Additional resources
Lesson 4: Issuing tokens and currencies
Digitally representing value
Key takeaway
- Tokens are digital versions of assets, such as works of art, loyalty points, or money (like US).
- The issuer really matters - a digital representation of a dollar created by a bank is more trustworthy than a random person.
- Trust lines ensure that you'll never receive tokens you don't explicitly indicate you want.
- Issued tokens can be traded using the built-in decentralized exchange
Did you know that you can issue your own tokens and currencies on the XRP Ledger (XRPL)? In fact, the XRPL was the first blockchain to support the tokenization of various assets.
Tokens are digital assets that can be used to represent anything of value on the ledger. This means that you can use tokens to represent real-world assets, whether that's a stablecoin like the US dollar, piece of art, or a physical commodity.
Universial Token Creation
You can create a token on the ledger without needing smart contracts or special programming language. Here's a quick quide on how to issue your own token
- You need another account to establish a trustline with you for this new token.
- Make sure both accounts have enough XRP reserve.
- Send a payment transaction to the account that you establish a trustlline with.
It's that simple to bring new tokens into existence on the XRPL.
A trustline is important because it's a way for a potential user of a token to express confidence in the account issuing the token. On the XRPL, you will never receive a token you don't trust.
Note that the account matters a lot in this case-for example, you will probably feel better holding dollars tokenized by a bank than dollars tokenized by "Dave."
If you want to create a loyalty program for your customers, issue a currency, create a token for voting, and soon, turn your drawing into an NFT, you can do it all on the XRPL.
Now that you understand the basics of token creation on the XRP Ledger, let's dive into a few common token scenarios-like stablecoins or governance tokens.
Example: fiat-backed stablecoin
One common use of tokens is stablecoins. You may work for a bank's stablecoin initiative that will create USD tokens on XRPL backed by customer's deposits.
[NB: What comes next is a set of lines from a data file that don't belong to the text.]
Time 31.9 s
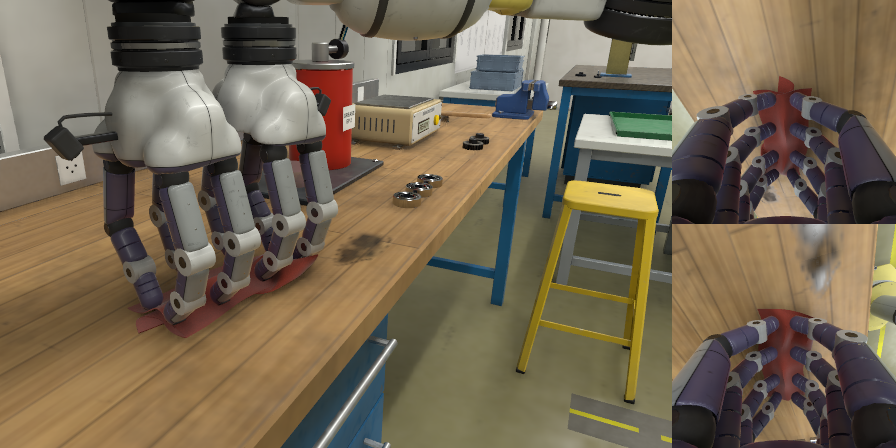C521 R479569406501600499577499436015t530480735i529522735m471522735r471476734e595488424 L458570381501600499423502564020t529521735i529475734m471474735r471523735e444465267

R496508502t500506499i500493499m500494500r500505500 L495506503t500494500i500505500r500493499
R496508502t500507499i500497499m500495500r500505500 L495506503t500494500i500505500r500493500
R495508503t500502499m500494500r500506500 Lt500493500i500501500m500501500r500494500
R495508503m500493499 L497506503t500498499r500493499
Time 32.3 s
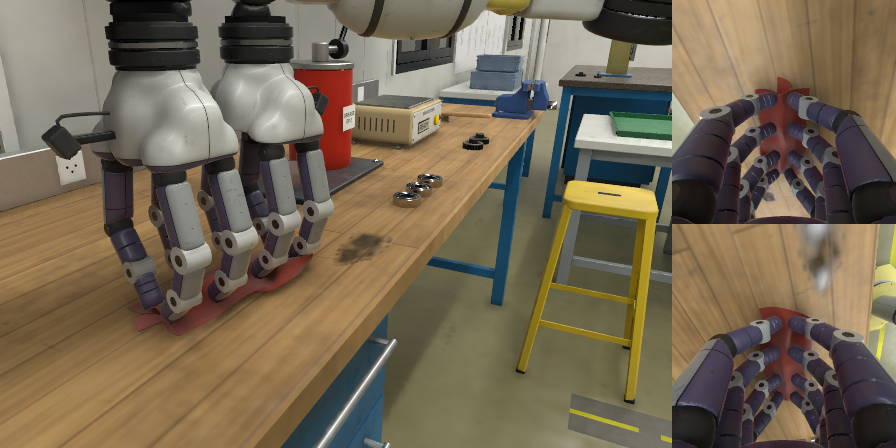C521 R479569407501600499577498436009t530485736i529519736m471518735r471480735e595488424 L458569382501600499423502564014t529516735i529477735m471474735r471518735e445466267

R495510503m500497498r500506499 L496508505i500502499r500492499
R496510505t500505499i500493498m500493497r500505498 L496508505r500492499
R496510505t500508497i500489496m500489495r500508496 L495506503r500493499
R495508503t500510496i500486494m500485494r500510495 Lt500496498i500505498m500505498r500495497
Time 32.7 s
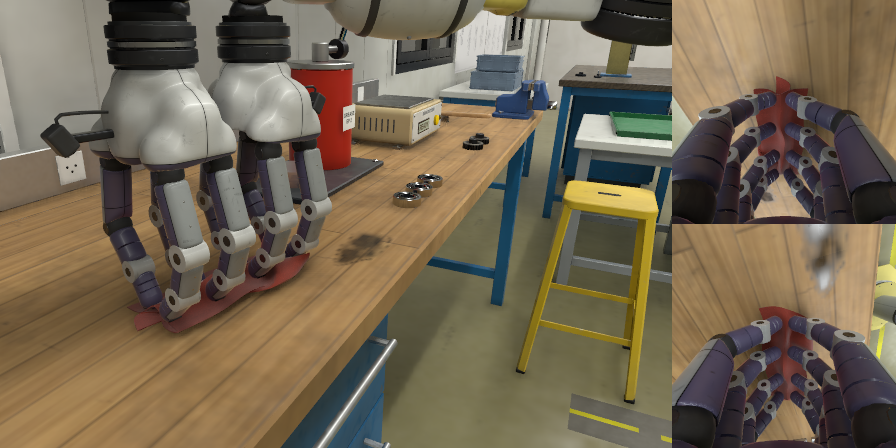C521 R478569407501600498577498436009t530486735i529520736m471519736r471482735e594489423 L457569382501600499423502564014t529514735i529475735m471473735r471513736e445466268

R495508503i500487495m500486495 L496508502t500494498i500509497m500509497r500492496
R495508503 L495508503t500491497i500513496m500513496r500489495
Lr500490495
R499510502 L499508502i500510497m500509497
In order to have an easier time checking how many tokens exist at all times. instead of just having the issuer account and the recipient account, you may want to use an in-between account often called a hot account. Tokens would be created through a payment between 2 accounts under your control. These two accounts are often called 'cold' and 'hot.'
- The cold account will issue tokens by sending them through a payment transaction to the hot account. The created tokens will be sitting in the hot account as a reserve.
- The hot account will be in charge of sending the tokenized dollars to fiat depositors' accounts as deposits occur.
If the system is hacked, the real issuer of tokens remains unaffected (that's why it's called a cold account). One thing to not here is that token holders need to establish a turstline with the issuing (cold) account in order to be able to receive, hold, and use the token.
Example: fixed supply token for governance purposes
You can limit the supply by first distributing your tokens and then permanently removing access to your account. This is done by changing the keys than can access your account to one that no one knows the private key for, and then disabling your original private key. There are some well-known XRPL accounts that no knows the private key for called blackhole addresses which you can use to publicly show that your issuing account is no longer accessible.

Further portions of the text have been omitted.